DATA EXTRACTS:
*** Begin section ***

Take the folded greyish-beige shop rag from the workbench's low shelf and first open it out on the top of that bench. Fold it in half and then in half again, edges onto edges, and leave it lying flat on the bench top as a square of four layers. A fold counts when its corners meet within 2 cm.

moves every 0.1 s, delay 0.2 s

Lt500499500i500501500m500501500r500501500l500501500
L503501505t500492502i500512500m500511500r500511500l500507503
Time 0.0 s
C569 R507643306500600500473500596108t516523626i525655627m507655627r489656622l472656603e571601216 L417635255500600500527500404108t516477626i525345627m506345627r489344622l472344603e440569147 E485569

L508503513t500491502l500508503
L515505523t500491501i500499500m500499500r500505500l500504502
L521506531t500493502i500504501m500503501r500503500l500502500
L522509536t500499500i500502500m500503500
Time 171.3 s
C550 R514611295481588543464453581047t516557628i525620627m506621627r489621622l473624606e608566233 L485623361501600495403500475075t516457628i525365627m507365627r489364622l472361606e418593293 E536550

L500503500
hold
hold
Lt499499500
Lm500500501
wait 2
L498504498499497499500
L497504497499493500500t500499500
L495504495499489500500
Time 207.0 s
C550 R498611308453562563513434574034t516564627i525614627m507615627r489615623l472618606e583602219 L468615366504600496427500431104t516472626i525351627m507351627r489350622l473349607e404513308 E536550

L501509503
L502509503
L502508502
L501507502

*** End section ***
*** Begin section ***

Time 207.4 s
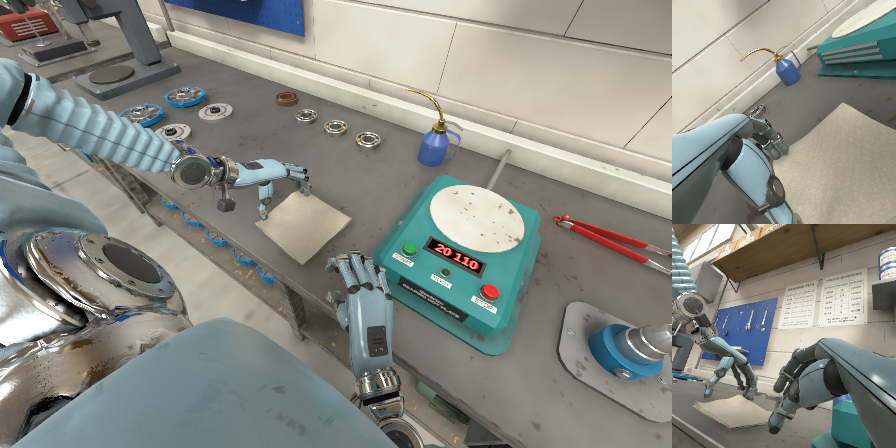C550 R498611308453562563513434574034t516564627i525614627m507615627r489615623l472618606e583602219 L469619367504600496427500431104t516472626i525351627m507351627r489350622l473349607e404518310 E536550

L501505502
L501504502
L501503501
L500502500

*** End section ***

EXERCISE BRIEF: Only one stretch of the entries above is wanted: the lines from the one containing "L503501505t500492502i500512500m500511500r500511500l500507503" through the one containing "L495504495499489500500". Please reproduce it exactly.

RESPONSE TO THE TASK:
L503501505t500492502i500512500m500511500r500511500l500507503
Time 0.0 s
C569 R507643306500600500473500596108t516523626i525655627m507655627r489656622l472656603e571601216 L417635255500600500527500404108t516477626i525345627m506345627r489344622l472344603e440569147 E485569

L508503513t500491502l500508503
L515505523t500491501i500499500m500499500r500505500l500504502
L521506531t500493502i500504501m500503501r500503500l500502500
L522509536t500499500i500502500m500503500
Time 171.3 s
C550 R514611295481588543464453581047t516557628i525620627m506621627r489621622l473624606e608566233 L485623361501600495403500475075t516457628i525365627m507365627r489364622l472361606e418593293 E536550

L500503500
hold
hold
Lt499499500
Lm500500501
wait 2
L498504498499497499500
L497504497499493500500t500499500
L495504495499489500500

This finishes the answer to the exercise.